Validate XML Signature

Posted by Rohan Khanna on 30-Nov-2016 07:42

Hi,

I am trying to validate incoming XML signature to check the integrity of the message. Following is the example of XML Signature which contains the information of algorithms in transformation tags, applied to content (before applying Hash method) mentioned in Reference URI tag.
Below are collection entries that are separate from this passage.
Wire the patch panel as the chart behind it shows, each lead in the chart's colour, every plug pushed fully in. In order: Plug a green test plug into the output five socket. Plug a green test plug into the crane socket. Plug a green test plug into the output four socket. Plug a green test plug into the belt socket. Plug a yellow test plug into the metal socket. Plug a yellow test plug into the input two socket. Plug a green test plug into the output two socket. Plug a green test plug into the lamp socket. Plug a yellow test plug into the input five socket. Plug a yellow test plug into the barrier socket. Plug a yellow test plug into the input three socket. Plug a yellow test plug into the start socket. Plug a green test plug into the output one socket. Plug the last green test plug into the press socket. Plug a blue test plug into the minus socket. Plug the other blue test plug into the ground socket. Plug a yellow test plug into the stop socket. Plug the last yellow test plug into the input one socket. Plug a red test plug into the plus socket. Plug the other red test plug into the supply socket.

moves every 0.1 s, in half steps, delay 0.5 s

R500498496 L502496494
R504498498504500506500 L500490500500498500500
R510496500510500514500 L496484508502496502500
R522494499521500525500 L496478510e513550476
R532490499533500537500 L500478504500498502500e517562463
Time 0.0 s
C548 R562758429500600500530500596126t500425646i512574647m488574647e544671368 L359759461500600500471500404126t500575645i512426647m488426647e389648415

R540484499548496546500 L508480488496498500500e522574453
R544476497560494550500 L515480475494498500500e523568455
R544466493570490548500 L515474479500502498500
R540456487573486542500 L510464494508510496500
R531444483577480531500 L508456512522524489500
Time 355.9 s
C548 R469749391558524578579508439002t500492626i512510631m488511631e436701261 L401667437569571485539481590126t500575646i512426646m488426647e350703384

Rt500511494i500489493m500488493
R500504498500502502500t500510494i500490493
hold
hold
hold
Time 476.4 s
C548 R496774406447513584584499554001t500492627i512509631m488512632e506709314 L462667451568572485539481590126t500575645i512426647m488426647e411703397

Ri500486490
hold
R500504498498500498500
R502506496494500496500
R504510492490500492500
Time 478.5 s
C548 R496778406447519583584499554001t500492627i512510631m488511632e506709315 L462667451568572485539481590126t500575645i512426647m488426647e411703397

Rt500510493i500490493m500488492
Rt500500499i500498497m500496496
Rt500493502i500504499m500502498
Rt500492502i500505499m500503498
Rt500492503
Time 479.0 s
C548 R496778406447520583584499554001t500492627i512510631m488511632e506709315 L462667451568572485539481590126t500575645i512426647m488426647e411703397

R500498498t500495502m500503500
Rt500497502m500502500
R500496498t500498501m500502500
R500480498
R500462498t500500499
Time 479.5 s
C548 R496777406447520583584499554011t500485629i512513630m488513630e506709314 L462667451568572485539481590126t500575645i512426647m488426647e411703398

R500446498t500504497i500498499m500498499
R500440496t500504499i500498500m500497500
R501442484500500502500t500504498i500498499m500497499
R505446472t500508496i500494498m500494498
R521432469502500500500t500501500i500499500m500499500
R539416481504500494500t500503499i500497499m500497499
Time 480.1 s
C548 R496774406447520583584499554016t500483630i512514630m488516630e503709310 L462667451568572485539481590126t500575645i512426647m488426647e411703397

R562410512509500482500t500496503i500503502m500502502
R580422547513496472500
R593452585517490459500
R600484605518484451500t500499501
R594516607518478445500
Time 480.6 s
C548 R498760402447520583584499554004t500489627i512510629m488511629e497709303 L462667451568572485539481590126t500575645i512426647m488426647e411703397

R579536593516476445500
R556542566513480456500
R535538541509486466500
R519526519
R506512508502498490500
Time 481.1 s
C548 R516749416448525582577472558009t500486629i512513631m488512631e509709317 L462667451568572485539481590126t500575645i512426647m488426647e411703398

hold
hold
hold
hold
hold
After transformation, hashing will be done on the transformed content to create signature value using public key(certificate).

<ds:Signature xmlns:ds="www.w3.org/.../xmldsig

<ds:SignedInfo>

<ds:CanonicalizationMethod Algorithm="www.w3.org/.../xml-exc-c14n

<ds:SignatureMethod Algorithm="www.w3.org/.../xmldsig

<ds:Reference URI="#pfx3f1d777f-1644-ad18-6a15-68af4ed0a9a1">

<ds:Transforms>

<ds:Transform Algorithm="www.w3.org/.../xmldsig

<ds:Transform Algorithm="www.w3.org/.../xml-exc-c14n

</ds:Transforms>

<ds:DigestMethod Algorithm="www.w3.org/.../xmldsig

<ds:DigestValue>DigestValue</ds:DigestValue>

</ds:Reference>

</ds:SignedInfo>

<ds:SignatureValue>SignatureValue</ds:SignatureValue>

<ds:KeyInfo>

<ds:X509Data>

<ds:X509Certificate>Certificate</ds:X509Certificate>

</ds:X509Data>

</ds:KeyInfo>

</ds:Signature>

I am unable to apply algorithms for Canonicalization method and transformation (enveloped-signature, xml-exc-c14n#") on content. Is there any way to apply transformations in OpenEdge?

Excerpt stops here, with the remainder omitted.